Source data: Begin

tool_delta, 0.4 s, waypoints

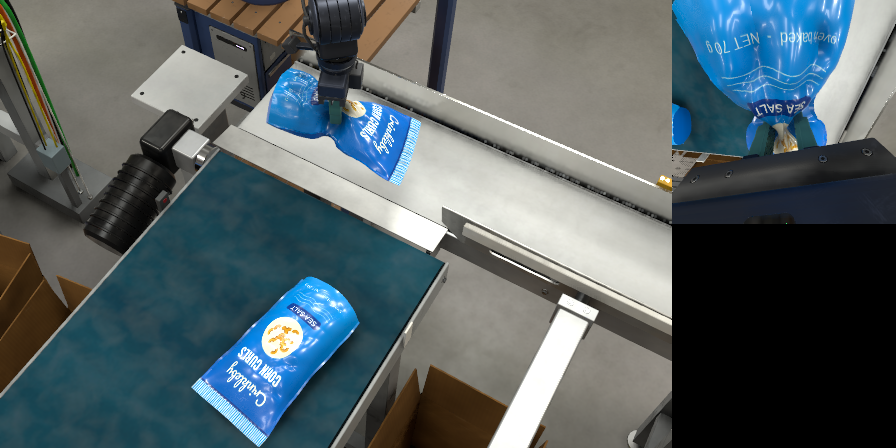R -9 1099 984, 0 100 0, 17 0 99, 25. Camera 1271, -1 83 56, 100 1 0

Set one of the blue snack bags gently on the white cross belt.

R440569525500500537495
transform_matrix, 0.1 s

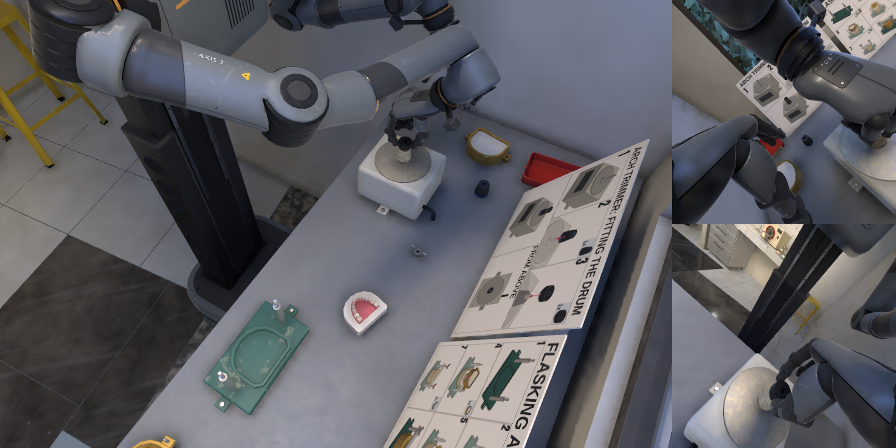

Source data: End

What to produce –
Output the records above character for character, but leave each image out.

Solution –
tool_delta, 0.4 s, waypoints

R -9 1099 984, 0 100 0, 17 0 99, 25. Camera 1271, -1 83 56, 100 1 0

Set one of the blue snack bags gently on the white cross belt.

R440569525500500537495
transform_matrix, 0.1 s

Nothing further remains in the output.